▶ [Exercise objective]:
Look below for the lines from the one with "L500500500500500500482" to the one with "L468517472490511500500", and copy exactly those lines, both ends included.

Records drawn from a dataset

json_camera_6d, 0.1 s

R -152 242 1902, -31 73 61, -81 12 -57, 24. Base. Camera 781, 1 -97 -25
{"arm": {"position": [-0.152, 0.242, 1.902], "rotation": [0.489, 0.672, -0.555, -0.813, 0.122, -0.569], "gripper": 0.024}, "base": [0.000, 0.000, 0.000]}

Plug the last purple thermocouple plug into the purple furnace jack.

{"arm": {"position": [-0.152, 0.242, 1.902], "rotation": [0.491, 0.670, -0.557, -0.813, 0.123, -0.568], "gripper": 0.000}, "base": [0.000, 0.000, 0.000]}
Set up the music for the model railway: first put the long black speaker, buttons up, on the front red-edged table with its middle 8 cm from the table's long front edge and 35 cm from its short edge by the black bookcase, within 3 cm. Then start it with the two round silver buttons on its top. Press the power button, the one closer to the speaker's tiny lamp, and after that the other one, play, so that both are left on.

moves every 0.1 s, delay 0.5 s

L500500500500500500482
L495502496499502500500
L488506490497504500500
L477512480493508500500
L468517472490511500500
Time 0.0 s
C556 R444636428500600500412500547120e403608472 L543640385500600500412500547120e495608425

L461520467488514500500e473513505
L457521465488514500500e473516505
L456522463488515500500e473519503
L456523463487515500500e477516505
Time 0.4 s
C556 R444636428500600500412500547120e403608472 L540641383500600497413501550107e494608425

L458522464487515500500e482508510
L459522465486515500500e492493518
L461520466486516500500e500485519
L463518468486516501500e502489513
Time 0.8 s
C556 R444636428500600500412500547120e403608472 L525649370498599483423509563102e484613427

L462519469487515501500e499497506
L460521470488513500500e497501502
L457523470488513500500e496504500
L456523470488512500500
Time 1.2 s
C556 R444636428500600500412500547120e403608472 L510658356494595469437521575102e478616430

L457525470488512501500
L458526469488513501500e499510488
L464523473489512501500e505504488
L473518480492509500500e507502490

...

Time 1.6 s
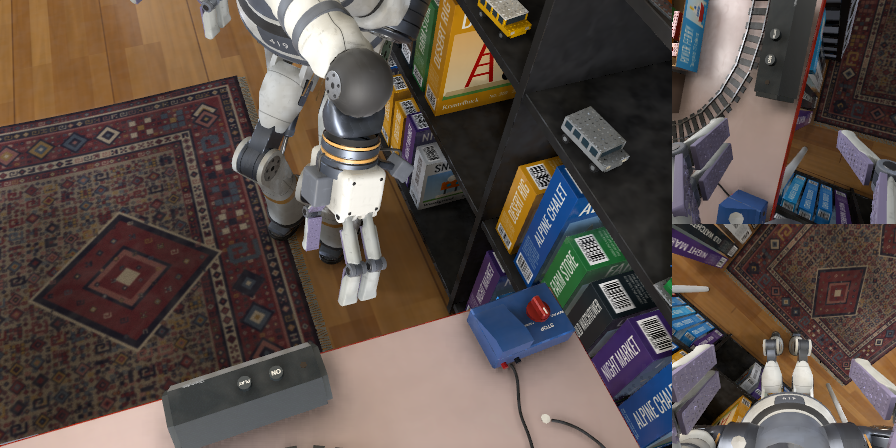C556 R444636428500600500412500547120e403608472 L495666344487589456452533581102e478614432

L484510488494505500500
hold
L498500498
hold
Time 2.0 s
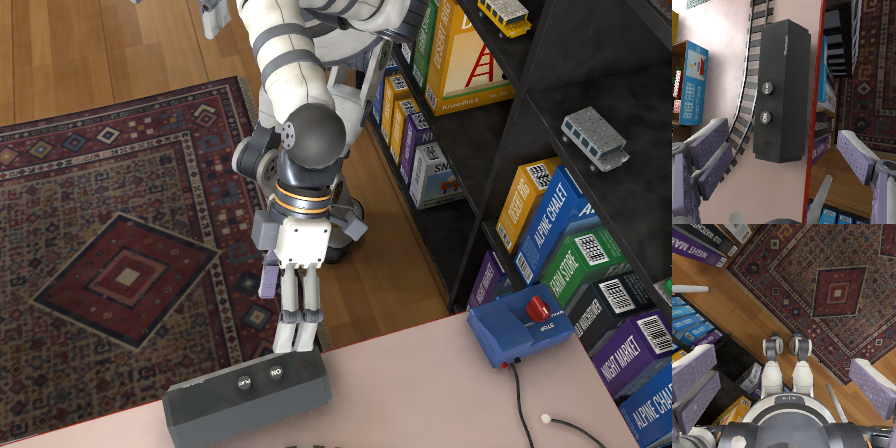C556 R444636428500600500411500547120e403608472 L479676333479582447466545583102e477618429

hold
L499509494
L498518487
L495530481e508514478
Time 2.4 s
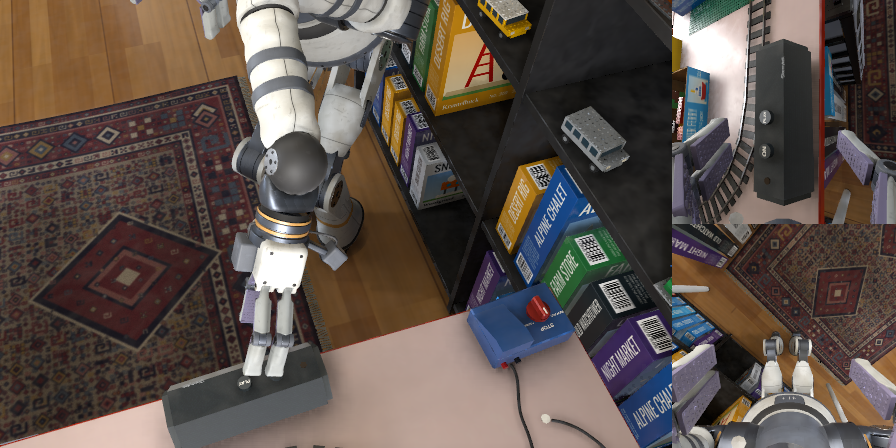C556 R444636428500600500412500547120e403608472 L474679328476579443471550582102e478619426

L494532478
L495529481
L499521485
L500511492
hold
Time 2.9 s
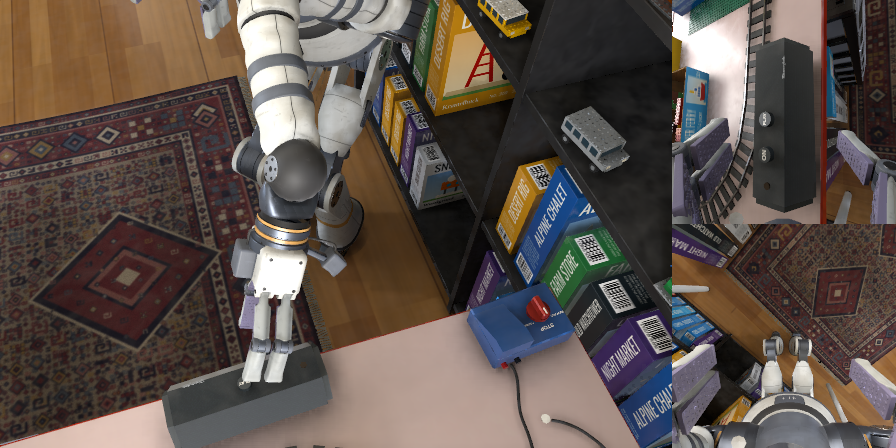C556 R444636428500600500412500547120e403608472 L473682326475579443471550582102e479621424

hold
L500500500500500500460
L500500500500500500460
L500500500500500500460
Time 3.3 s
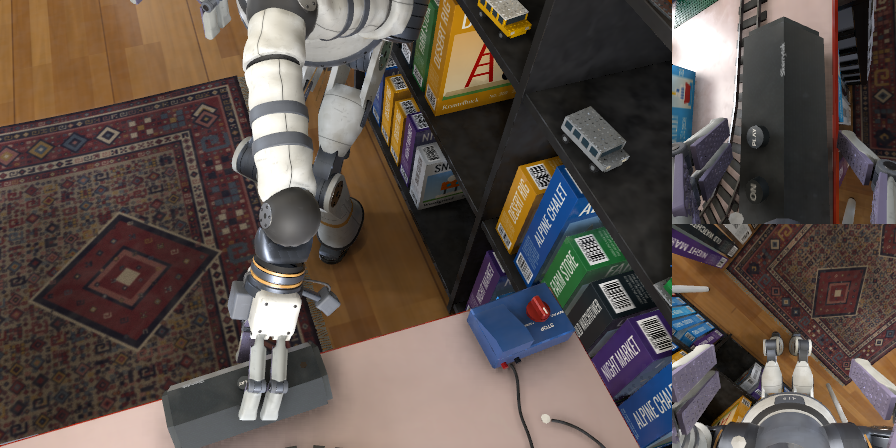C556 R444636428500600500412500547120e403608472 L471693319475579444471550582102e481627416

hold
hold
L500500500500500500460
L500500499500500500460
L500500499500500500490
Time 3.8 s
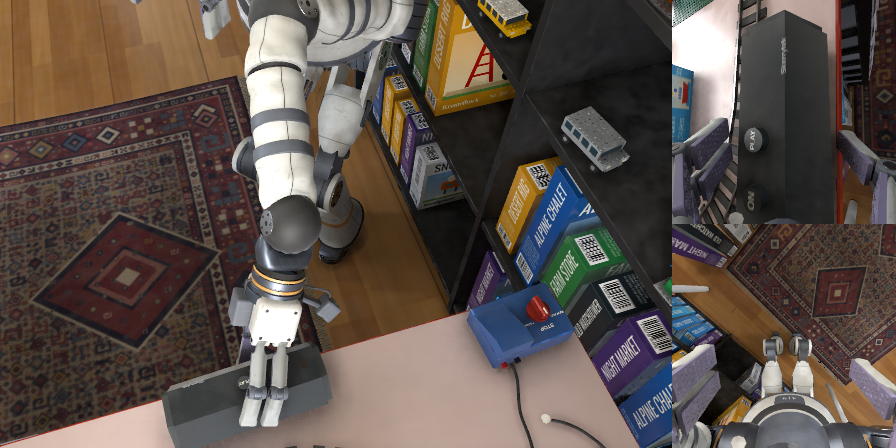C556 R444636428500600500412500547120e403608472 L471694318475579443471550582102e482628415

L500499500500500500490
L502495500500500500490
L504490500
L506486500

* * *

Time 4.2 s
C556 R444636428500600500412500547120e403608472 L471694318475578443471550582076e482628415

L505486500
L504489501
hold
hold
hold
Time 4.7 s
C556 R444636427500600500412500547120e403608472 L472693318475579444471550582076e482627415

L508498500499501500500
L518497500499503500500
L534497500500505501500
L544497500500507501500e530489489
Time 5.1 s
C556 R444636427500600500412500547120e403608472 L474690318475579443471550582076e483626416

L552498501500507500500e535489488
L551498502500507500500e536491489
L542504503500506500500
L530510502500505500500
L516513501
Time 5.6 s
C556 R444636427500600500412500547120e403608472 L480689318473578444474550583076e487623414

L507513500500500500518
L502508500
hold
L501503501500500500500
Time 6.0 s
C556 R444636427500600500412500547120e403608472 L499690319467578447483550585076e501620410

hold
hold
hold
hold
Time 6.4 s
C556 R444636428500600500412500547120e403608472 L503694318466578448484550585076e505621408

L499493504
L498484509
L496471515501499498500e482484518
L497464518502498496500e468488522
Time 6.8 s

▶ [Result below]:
L500500500500500500482
L495502496499502500500
L488506490497504500500
L477512480493508500500
L468517472490511500500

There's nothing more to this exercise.